When my wife and I came down with COVID recently (after evading it for more than two years), a friend commented “They’re dropping like flies!” — and then wondered where that expression came from.
You’ll find sources online that date the expression to 1902, but Ellen Gutoskey, a staff writer for Mental Floss, shared an 1857 citation from a British newspaper. (She wisely hedged her bet, describing it as “one of the oldest written references.”)
My own research in newspaper databases had found the same 1857 article, in the London paper The Standard:
By searching some variations on the term, I was able to push the earliest use back further:
- “drop like flies” (instead of “dropped”): 1855
- “dropped off like flies”: 1845
- “fell like flies”: 1834
All of these, including the 1857 article, were in war-related newspaper stories about soldiers killed or wounded or just exhausted.
Moving beyond newspapers to books pushed the term back further still. My Google Books search showed the term as early as 1800. I was skeptical, as Google Books dates are not always accurate, but there were two surprises in store for me when I went to the result:
- It was, indeed, from 1800; and
- It was a translation of a Spanish term in a Spanish-English dictionary.
Since I now had the Spanish term – caer como moscas – I thought I’d try to go back further, to 1700 (not expecting to find anything.) But, lo and behold, there it was in several earlier dictionaries, the earliest a 1729 Castillian dictionary.
My rough translation (with the help of Google Translate) renders this as:
Phrase that denotes the abundance of something perceived as harmful. Covarr. says it is used when there are many sick, and also when there are a great number killed.
“Covarr.” turns out to be Sebastián de Covarrubia (1539-1613), a Spanish lexicographer who compiled the first Spanish language dictionary, Tesoro de la Lengua Castellana o Española, in 1611.
And sure enough, there it was, published 412 years ago. It was at the very end of a long entry on the word caer, as one of many examples of its use: caer como moscas, or drop like flies.
So that answers the “When?”, at least until someone finds something earlier, perhaps in yet another language. (Latin, anyone?).
But what about the “Why?” Why is “dropping like flies” used to mean great numbers falling sick or being killed?
Flies in Winter, Fire, and Honey
What could account for large numbers of flies “dropping,” in a manner so common as to spawn a phrase applied to large numbers of humans dropping (from disease or battle or some other cause?) Gutoskey, in Mental Floss, speculated that it might be because houseflies and fruit flies have very short lifespans and are “just a lot easier to kill than other organisms.”
Another possible reason is the seasonal nature of flies, flourishing in spring and summer and dying out in large numbers as the weather turns colder.
There are hints of this in 18th century British newspapers. In 1710, the Examiner, in Exeter, made metaphorical use of this cycle in an article that talked about
whole swarms of Lies which buz about the Heads of some people, like Flies about a Horse’s Ears in Summer.
A short poem in the Stamford Mercury in Lincolnshire in 1737 lambasted what we might today call “fairweather friends” who “like Flies attend the summer of our day,”
But when Life’s wintry Evening Shades come on,
Soon we behold the treacherous Insects gone,
And find ourselves at once deserted and undone!

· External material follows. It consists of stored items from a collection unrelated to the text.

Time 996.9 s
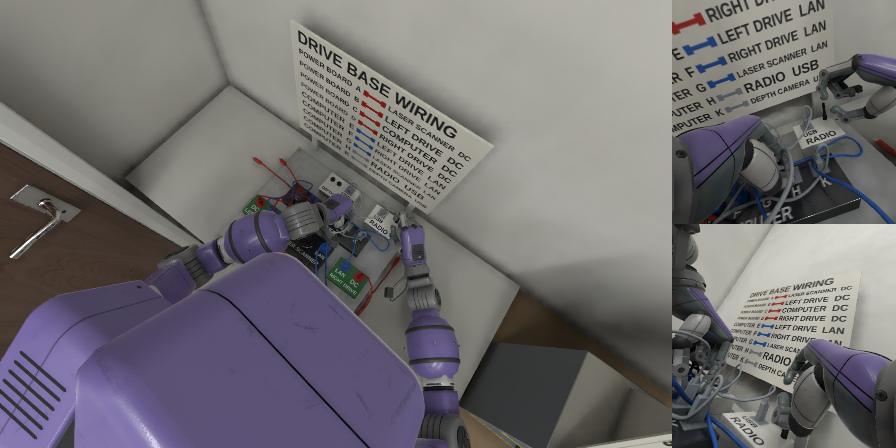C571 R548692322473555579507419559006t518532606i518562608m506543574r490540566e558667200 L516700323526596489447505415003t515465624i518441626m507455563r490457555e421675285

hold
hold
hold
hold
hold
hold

Other possible connections between flies and mass death involves flames and honey (or treacle) that draw flies only to lead to their demise.
As early as 1647, Mercurius Pragmaticus, a Royalist newspaper in London, warned Parliamentarians tempted to throw their lot in with Oliver Cromwell that
they like flies court their owne Ruins, flying into those flames that will surely consume the wings of their Riches….

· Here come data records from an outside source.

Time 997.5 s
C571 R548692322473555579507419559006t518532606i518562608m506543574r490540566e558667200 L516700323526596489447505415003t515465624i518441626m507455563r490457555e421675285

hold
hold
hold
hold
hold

A century and a half later and an ocean away the Freeman’s Journal in Philadelphia in 1784 warned that
….factious spirits, like flies about a candle, seldom desist from their impertinence and presumption, till the object which is their pursuit proves their destruction.
Flies drawn to a flame or to a honey pot seem less likely than a change of weather to lead to the kind of mass drop that would give way to the human-focused metaphor. But it is hard to say for certain. Perhaps there are some Spanish texts that will provide more of a clue, but for now my money’s on the cold weather cause of the flies’ demise and the birth of “dropping like flies.”